The business of both is returning, and the gloomerang has many ways of doing so, foremost of which is rhyme. The -ang of the title turns into an -ong in the first line’s “furlong,” and that -ong keeps coming back, in “barong,” “sidelong zippersong,” “headlong,” “gong,” and on and on. Vowel sounds are just as tireless, in phrases like “wretched catch-stress” or “blueweave of weepies.” Consonants too, the ch-ch-ch of “heaven’s latch, / once match-straight / in the windbreach.” What gets caught up in these acoustical returns is delightfully (or is it ominously?) unpredictable. The -ong/-ang pairing brings in Pyongyang, along with a train of homophonous exotica including the dugong (a mostly Pacific sea mammal), oolong tea (Chinese in origin), and the linsang (a catlike African and Asian tree-dweller), and with them, for good measure, Canaan and Genghis Khan’s courtesans. Perhaps these varieties of rhyme-return are a great multicultural amalgamator, promising us a native speaker’s access to everything that sounds like anything we’ve ever heard before. Or perhaps the mood of the poem is darker, gloomier, and the likenesses are transgressions, and the sum of them a conspiracy whose proportions and purposes we cannot easily judge.

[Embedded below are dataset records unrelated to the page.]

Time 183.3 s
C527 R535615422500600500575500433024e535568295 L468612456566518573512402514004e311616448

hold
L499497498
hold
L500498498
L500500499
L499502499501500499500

All these examples are drawn from Joshua Daniel Edwin’s English, but they could as well come from Dagmara Kraus’s German: the principles are the same. Sometimes the translation is wonderfully exact, as with the title, or a phrase like “so long as my foot is long,” which brings over its double meaning from so lang wie mein fuß lang ist (the gloomerang is just as long as my foot is; this will go on as long as I have my feet under me). Sometimes Edwin takes ingenious liberties of sense to keep the sound effects. The fantasy that the gloomerang might someday hit its target and stick there, falling safely into a schluckloch des schummers, a swallow-hole of twilight, becomes in English the deepened assonance of “bull’s-eye gulphole.” He also discovers altogether new opportunities for overloading the sense of the translation. At the poem’s end, after the “tornada” (Occitan for the final turn of a lyric poem), the speaker finds herself spooning in bed with the gloomerang, “me and my beau,” or if you like, me and my bow.
That bow, that boomerang, gives itself to the poem three times, in its large returns, its whirling local motion, and the sinister bend of its construction. The translation is good enough to be more an extension of Kraus’s associative appetites than a paraphrase, another throw of the kummerang, whoever has thrown it. The repose in which both versions end is an uncertain consolation. The manic energy of their common gloom is a challenge: all this keeping coming back cannot be good for you, can it?